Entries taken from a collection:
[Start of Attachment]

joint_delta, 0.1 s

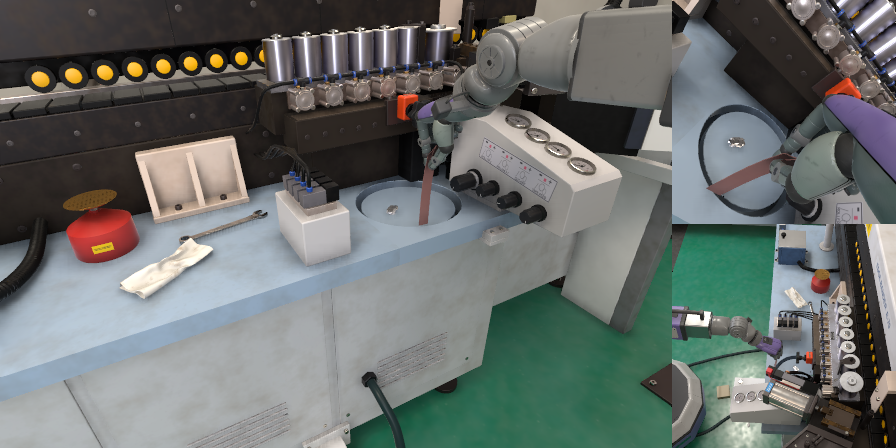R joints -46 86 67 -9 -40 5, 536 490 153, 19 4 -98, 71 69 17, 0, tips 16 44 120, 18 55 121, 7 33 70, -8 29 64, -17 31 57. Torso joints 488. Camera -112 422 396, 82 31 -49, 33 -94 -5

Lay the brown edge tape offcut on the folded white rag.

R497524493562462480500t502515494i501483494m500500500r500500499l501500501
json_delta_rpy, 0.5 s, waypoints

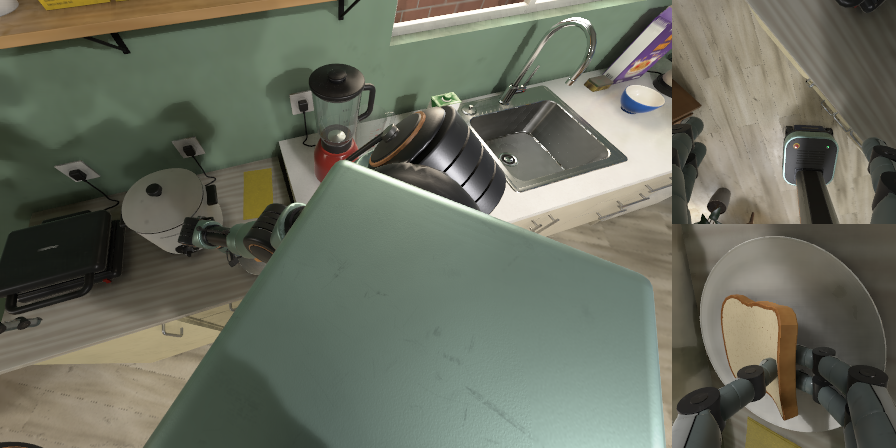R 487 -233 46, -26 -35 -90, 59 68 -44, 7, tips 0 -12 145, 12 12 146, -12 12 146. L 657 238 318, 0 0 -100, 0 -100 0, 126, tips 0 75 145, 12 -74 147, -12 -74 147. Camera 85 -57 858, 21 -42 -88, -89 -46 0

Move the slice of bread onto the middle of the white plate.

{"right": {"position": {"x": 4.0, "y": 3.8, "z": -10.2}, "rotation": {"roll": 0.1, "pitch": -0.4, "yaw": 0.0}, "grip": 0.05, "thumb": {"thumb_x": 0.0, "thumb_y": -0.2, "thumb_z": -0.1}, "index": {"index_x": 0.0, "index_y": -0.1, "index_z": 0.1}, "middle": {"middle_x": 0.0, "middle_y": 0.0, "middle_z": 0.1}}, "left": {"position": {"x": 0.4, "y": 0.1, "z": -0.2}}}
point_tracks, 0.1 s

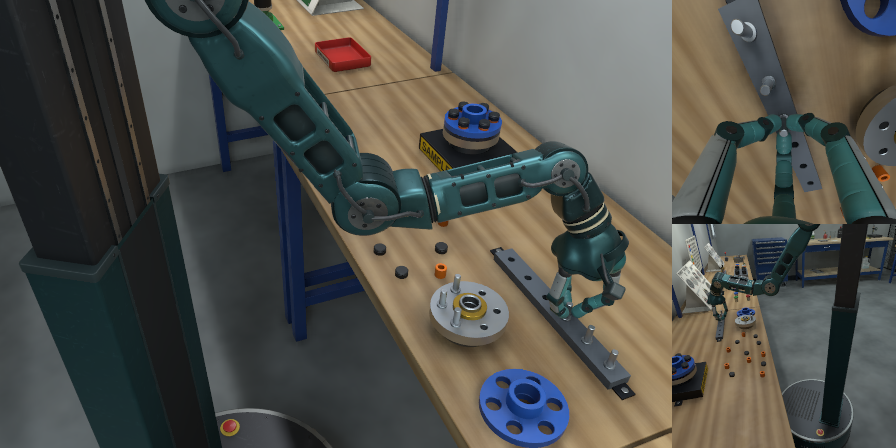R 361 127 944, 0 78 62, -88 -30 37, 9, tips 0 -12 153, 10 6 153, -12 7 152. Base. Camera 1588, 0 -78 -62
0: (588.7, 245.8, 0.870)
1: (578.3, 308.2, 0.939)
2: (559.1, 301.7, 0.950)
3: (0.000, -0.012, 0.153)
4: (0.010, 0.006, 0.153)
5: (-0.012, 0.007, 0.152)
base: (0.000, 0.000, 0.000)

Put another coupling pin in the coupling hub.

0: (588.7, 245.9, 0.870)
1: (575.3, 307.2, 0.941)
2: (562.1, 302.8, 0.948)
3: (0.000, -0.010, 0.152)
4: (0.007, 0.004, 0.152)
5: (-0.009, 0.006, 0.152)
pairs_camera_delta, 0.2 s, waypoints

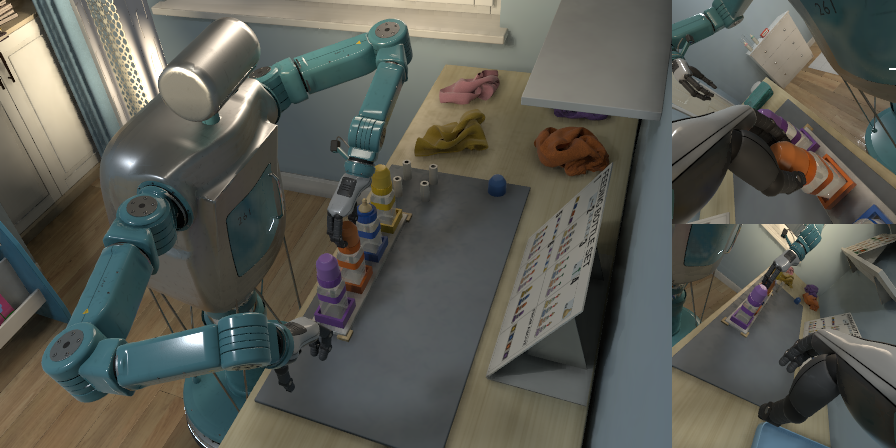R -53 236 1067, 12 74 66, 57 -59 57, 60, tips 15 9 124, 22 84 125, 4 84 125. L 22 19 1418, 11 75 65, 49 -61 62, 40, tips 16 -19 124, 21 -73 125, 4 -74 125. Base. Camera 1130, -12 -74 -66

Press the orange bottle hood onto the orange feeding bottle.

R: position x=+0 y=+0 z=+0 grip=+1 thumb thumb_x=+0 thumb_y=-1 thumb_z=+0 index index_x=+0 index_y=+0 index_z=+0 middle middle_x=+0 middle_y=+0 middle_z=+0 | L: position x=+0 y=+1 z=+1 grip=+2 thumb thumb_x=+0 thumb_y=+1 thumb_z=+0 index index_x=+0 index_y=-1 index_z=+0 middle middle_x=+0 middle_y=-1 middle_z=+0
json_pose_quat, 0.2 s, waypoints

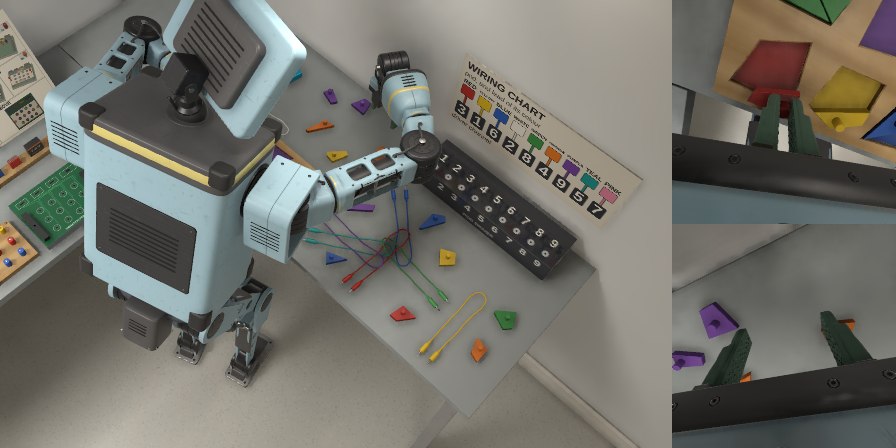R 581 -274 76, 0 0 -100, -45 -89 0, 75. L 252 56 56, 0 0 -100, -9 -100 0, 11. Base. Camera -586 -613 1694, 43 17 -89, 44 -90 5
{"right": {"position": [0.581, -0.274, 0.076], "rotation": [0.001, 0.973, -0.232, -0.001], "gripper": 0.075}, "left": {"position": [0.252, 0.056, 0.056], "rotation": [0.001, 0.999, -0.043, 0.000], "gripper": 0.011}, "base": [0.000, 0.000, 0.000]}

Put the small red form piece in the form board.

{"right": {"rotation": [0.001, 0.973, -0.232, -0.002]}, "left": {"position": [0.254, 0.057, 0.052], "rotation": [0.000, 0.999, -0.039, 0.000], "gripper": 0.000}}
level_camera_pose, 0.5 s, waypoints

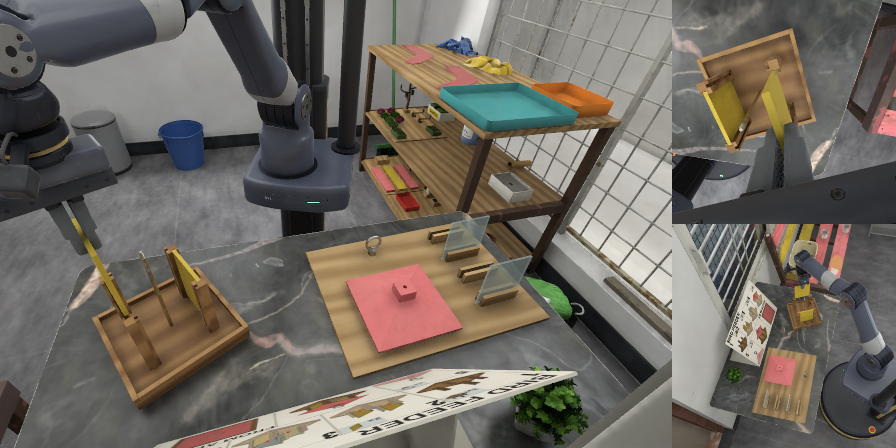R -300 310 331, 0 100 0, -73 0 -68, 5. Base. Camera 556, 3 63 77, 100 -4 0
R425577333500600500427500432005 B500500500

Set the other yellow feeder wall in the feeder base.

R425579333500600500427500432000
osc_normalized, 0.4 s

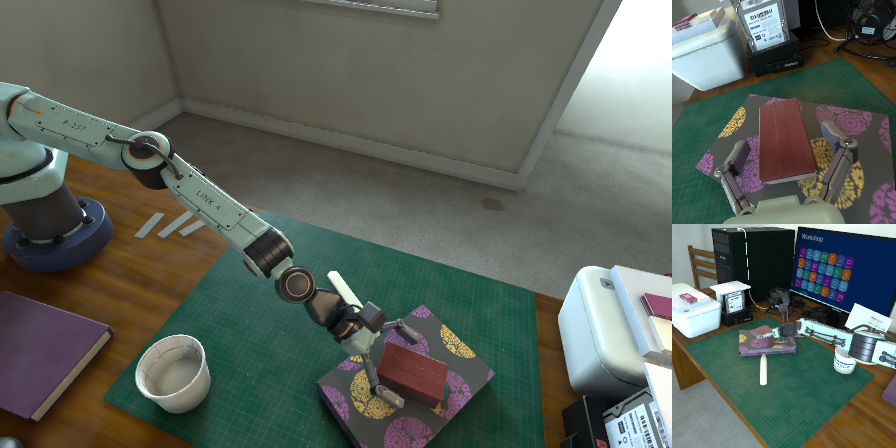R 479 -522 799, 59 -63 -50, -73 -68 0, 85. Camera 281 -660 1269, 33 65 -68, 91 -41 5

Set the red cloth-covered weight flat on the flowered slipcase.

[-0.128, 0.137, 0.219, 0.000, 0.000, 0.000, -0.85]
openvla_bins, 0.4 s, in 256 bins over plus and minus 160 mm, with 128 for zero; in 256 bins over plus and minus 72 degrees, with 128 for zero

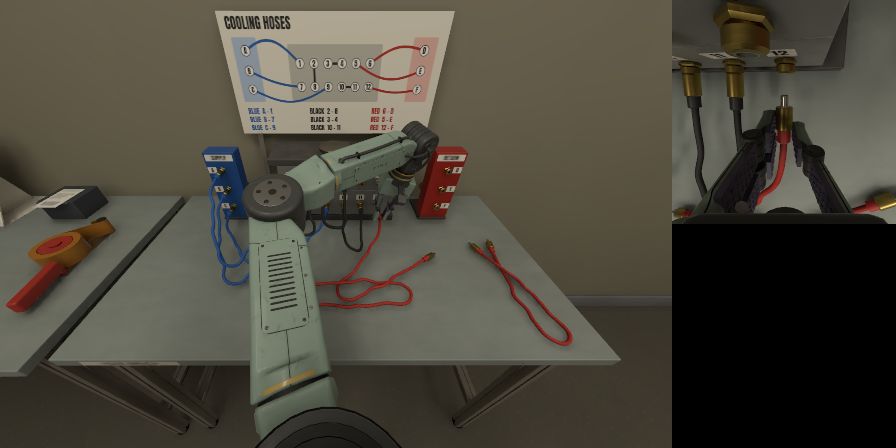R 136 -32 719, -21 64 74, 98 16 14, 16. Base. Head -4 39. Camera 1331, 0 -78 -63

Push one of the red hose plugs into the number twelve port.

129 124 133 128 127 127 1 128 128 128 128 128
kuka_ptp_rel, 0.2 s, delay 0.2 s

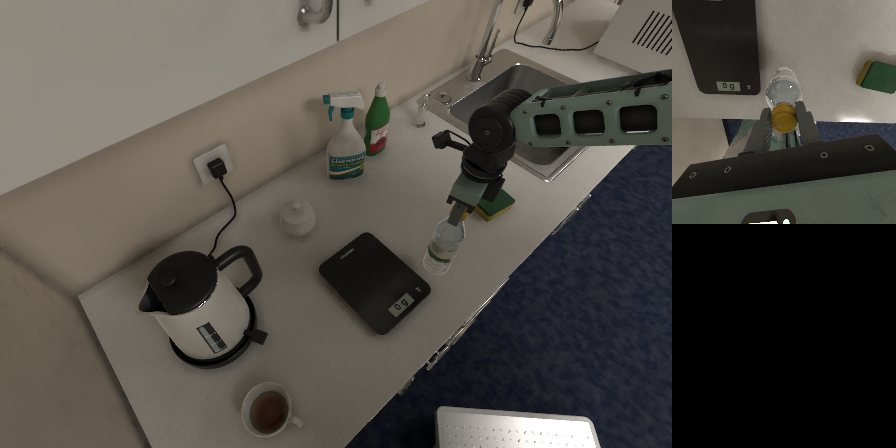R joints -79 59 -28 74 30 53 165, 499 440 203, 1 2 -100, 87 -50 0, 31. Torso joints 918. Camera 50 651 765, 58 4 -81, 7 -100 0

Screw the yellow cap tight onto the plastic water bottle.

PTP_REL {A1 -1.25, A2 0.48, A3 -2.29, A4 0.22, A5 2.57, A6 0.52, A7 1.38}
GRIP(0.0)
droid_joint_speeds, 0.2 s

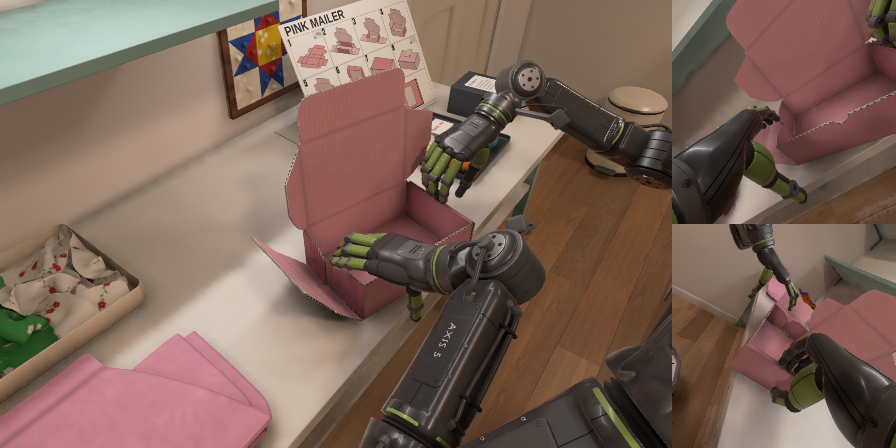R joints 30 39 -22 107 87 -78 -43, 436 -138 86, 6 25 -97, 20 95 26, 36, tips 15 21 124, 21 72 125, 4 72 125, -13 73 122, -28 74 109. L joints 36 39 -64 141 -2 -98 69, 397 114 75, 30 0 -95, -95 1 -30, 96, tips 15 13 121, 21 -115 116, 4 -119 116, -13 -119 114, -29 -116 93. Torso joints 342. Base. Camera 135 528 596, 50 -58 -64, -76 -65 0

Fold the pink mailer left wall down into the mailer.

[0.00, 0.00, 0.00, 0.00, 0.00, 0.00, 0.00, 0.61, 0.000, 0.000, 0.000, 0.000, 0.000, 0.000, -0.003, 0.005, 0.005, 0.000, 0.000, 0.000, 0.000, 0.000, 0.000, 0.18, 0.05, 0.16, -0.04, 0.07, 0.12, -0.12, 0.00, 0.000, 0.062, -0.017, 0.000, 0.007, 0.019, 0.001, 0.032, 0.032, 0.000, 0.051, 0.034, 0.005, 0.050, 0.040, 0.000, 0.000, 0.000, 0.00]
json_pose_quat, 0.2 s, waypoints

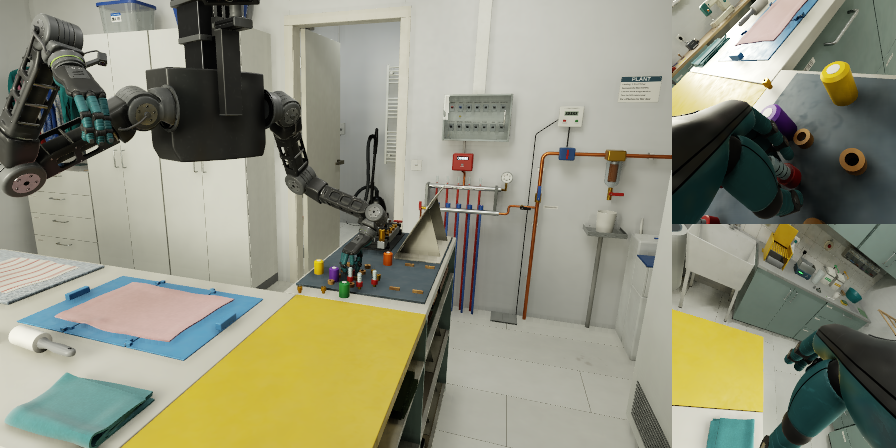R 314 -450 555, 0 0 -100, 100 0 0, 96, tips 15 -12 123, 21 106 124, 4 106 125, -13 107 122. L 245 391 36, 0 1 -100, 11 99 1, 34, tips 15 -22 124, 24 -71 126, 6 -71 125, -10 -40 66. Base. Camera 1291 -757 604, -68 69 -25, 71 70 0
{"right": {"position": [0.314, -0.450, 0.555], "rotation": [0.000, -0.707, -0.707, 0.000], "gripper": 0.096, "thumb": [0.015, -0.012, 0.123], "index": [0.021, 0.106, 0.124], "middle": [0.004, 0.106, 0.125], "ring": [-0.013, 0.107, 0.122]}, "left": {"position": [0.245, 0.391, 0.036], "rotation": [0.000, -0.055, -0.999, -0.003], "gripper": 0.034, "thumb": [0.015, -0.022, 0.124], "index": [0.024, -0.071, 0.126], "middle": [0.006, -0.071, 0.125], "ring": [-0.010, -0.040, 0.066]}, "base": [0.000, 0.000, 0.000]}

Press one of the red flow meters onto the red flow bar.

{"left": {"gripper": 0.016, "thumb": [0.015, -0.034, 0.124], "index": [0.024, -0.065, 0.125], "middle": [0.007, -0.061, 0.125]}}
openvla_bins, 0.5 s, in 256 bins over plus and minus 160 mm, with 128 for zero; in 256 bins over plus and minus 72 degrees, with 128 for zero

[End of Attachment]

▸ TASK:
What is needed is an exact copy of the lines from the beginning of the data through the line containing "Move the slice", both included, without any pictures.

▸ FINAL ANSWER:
joint_delta, 0.1 s

R joints -46 86 67 -9 -40 5, 536 490 153, 19 4 -98, 71 69 17, 0, tips 16 44 120, 18 55 121, 7 33 70, -8 29 64, -17 31 57. Torso joints 488. Camera -112 422 396, 82 31 -49, 33 -94 -5

Lay the brown edge tape offcut on the folded white rag.

R497524493562462480500t502515494i501483494m500500500r500500499l501500501
json_delta_rpy, 0.5 s, waypoints

R 487 -233 46, -26 -35 -90, 59 68 -44, 7, tips 0 -12 145, 12 12 146, -12 12 146. L 657 238 318, 0 0 -100, 0 -100 0, 126, tips 0 75 145, 12 -74 147, -12 -74 147. Camera 85 -57 858, 21 -42 -88, -89 -46 0

Move the slice of bread onto the middle of the white plate.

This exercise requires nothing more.